Die Eltern der Kläger teilten der Beklagten (u.a.) mit, trotz Krankengymnastik sei die Asymmetrie der Köpfe nicht besser geworden, weshalb man mehrere Ärzte (Kinderarzt, Orthopäde) konsultiert habe. nach Absprache mit diesen Ärzten habe man Kontakt mit einem für die Kopforthesentherapie zuständigen Arzt (offenbar Dr. B.) aufgenommen. Dieser habe die Kläger begutachtet und die Kopforthesentherapie für notwendig und erfolgversprechend erachtet.
Die Beklagte befragte erneut den MDK. In den MDK-Gutachten vom 7.6.2010 führte Dr. Ch. aus, der therapeutische Nutzen der Kopforthesenbehandlung sei bislang nicht durch Studien mit der nötigen Evidenz belegt. Insbesondere sei nicht hinreichend untersucht, ob bzw. ab welchem Ausmaß einer Schädeldeformität Krankheitswert zukomme. Die Annahme, eine ausgeprägte Schädeldeformität insbesondere im Bereich der Schädelbasis könne funktionelle Einschränkungen zur Folge haben, sei bislang wissenschaftlich nicht stichhaltig nachgewiesen. Die Kopforthesenbehandlung sei dem Gemeinsamen Bundesausschuss auch nicht zur Bewertung vorgelegt worden. Sie könne daher nicht als vertragsärztliche Leistung ambulant erbracht werden. Im Hinblick auf das Rechtsinstitut des "Systemversagens" wäre notwendig, dass ohne die in Rede stehende Behandlung innerhalb weniger Wochen erkrankungsbedingt mit dem Eintreten einer Verschlimmerung mit Todesfolge, einer schwerwiegenden Behinderung oder von Pflegebedürftigkeit zu rechnen sei. Eine vergleichbar schwerwiegende Gefährdung der Gesundheit könne bei frühkindlichen Schädeldeformierungen allenfalls in sehr seltenen Ausnahmefällen angenommen werden. Notwendig wären ganz ungewöhnlich ausgeprägte, stark entstellende Schädelverformungen, die ggf. mit einer aussagekräftigen Fotodokumentation zu belegen wären. Das sei bei den Klägern nicht der Fall; nach den vorliegenden Informationen sei eine schwerwiegende bleibende Entstellung von ausgeprägtem Krankheitswert nicht zu befürchten. Die etablierte Behandlung eines nichtsynostotischen Plagiocephalus bestehe ihm Erlernen und Vertiefen eines individuell angepassten Handling und der korrekten Lagerung sowie in aktiver funktioneller Stimulation nach neurophysiologischen Behandlungskonzepten (Heilmittelanwendungen).

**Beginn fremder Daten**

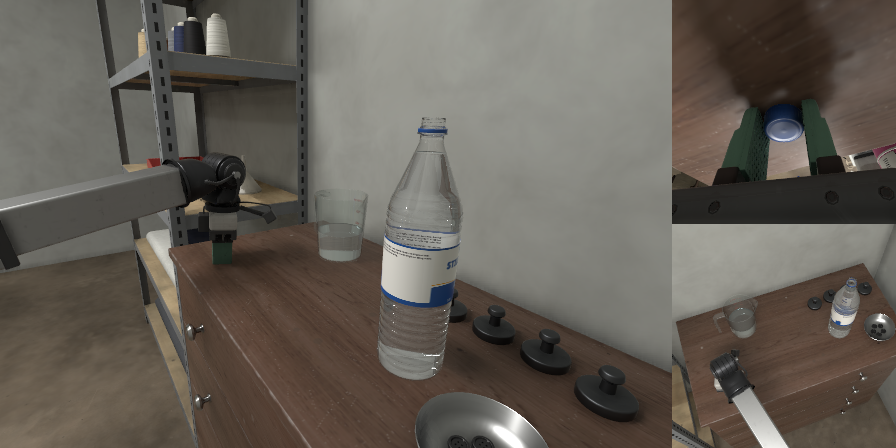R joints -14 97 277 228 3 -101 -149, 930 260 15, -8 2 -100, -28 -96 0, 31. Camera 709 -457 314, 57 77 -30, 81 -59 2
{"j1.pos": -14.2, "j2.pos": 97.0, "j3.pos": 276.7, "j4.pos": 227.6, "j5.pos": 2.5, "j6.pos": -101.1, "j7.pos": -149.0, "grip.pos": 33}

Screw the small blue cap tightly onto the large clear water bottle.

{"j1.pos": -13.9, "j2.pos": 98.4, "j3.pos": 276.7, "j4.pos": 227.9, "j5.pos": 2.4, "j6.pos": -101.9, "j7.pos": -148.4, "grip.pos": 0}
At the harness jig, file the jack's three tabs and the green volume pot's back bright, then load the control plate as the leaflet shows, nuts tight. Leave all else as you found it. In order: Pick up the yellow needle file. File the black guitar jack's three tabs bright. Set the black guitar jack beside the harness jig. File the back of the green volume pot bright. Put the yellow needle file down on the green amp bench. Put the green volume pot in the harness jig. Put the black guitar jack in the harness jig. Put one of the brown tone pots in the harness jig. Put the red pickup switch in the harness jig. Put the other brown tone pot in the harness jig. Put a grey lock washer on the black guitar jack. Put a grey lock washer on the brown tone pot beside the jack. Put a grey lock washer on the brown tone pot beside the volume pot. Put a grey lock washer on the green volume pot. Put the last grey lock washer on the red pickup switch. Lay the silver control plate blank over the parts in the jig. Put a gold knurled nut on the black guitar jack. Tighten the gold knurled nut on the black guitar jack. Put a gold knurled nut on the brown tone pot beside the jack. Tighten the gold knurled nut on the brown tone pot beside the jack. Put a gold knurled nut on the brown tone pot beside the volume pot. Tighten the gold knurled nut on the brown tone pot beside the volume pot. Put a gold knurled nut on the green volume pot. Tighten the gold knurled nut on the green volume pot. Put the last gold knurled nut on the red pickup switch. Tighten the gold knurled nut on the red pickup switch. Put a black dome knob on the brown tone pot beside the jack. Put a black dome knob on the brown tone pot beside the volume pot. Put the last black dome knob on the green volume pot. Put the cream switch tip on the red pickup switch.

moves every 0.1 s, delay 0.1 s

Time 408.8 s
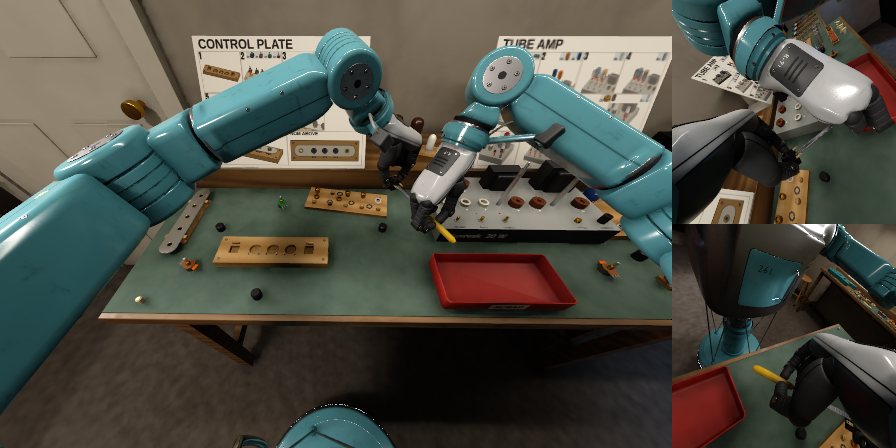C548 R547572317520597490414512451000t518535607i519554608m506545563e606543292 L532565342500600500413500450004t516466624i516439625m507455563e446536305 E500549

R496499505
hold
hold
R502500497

Mit Bescheid vom 16.6.2010 lehnte die Beklagte den Antrag unter Hinweis auf das MDK-Gutachten vom 7.6.2010 (erneut) ab.
Zur Begründung des dagegen eingelegten Widerspruchs wurde vorgetragen, die im MDK-Gutachten vom 7.6.2010 empfohlenen etablierten Behandlungsmaßnahmen habe man bereits ohne Erfolg angewendet. Angesichts einer Asymmetrie beim Kläger von 2,9 cm habe Dr. B. eine Kopforthesenbehandlung als zwingend notwendig erachtet; bereits ab einer Asymmetrie von 2,0 cm spreche man von einer starken Schädelverformung. Schon sechs Wochen nach Behandlungsbeginn habe man erste positive Ergebnisse verzeichnet. Beide Kläger trügen die Kopforthese nunmehr seit fünf Monaten für 23 Stunden am Tag. Die Asymmetrie und die Kieferverschiebung beim Kläger seien nur noch minimal ausgeprägt; auch bei der Klägerin habe sich die Kopfform positiv verändert.

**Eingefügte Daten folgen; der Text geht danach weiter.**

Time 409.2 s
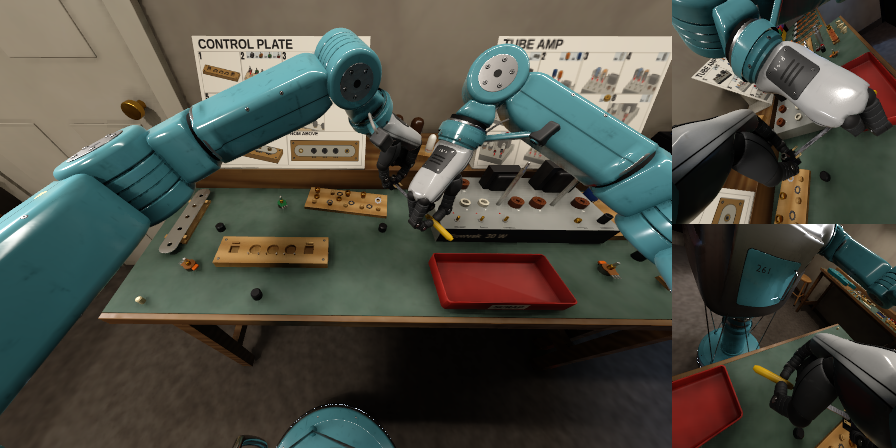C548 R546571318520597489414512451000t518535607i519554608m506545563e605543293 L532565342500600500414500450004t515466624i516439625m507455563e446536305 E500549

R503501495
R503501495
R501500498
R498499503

Die Beklagte befragte (wiederum) den MDK. In der MDK-Stellungnahme vom 1.9.2010 führte Dr. Ch. aus, neue medizinische Gesichtspunkte hätten sich nicht ergeben. Die Kostenübernahme könne nicht empfohlen werden.

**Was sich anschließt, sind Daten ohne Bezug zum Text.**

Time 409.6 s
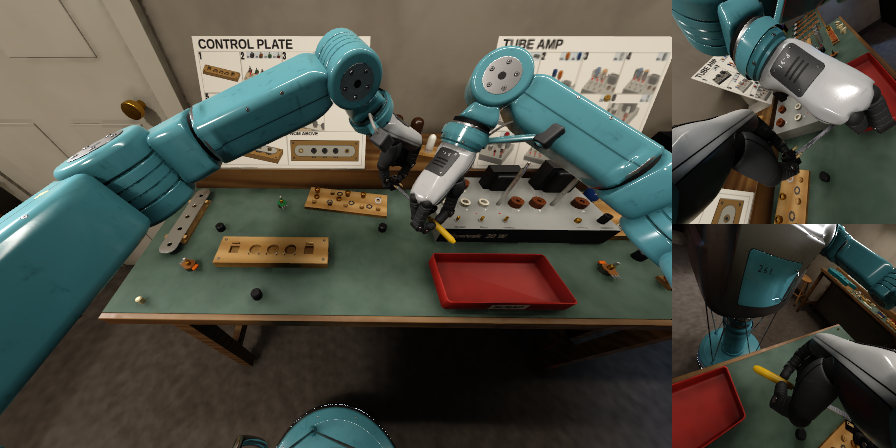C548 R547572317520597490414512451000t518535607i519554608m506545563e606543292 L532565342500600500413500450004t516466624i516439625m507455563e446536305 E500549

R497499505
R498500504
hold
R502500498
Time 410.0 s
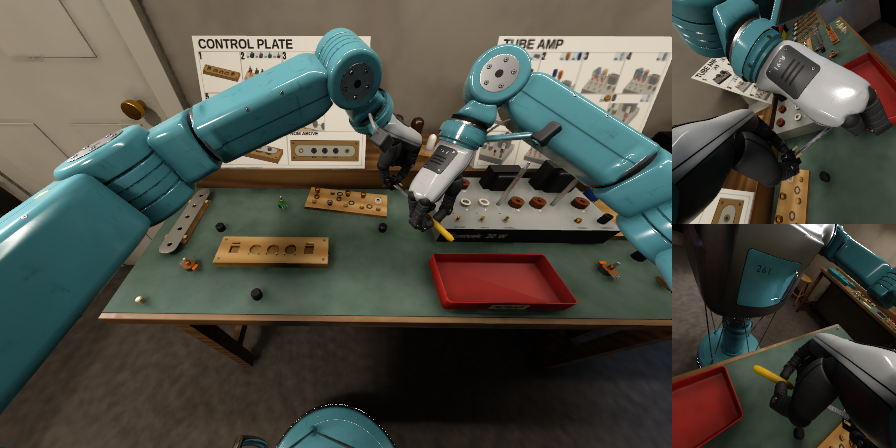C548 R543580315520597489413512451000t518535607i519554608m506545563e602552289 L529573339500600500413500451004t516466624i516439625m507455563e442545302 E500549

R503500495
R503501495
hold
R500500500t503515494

Mit Widerspruchsbescheiden vom 21.10.2010 wies die Beklagte die Widersprüche zurück, worauf die Kläger am 28.10.2010 Klagen beim Sozialgericht Freiburg erhoben (Verfahren S 11 KR 5555/19 und S 11 KR 5556/10). Sie trugen vor, Physiotherapie und Krankengymnastik seien erfolglos angewendet worden, weshalb eine Kopforthesenbehandlung notwendig geworden sei; diese sei erfolgreich gewesen (Asymmetrie beim Kläger noch 0,1 cm). Die Kopforthesenbehandlung stelle keine gänzlich neue Behandlungsmethode dar. Sie werde schon seit Jahren praktiziert und könne beeindruckende Ergebnisse erzielen. Bei einer Asymmetrie von 2 cm werde von starker Deformität gesprochen. Wegen der Sichtbarkeit im Erwachsenenalter bestehe daher eine absolute Behandlungsindikation. Mit der Kopforthesenbehandlung könnten in den ersten sechs Lebensmonaten auch starke Deformitäten ausgeglichen werden. Der Gemeinsame Bundesausschuss hätte die Kopforthesenbehandlung prüfen müssen, da sie in der Medizin breit diskutiert und von vielen Ärzten angewandt werde. Daher liege ein Systemversagen vor. Andere Krankenkassen (auch allgemeine Ortskrankenkassen anderer Bundesländer) hätten die Kosten für Kopforthesenbehandlungen übernommen, wodurch eine Selbstbindung der Verwaltung eingetreten sei.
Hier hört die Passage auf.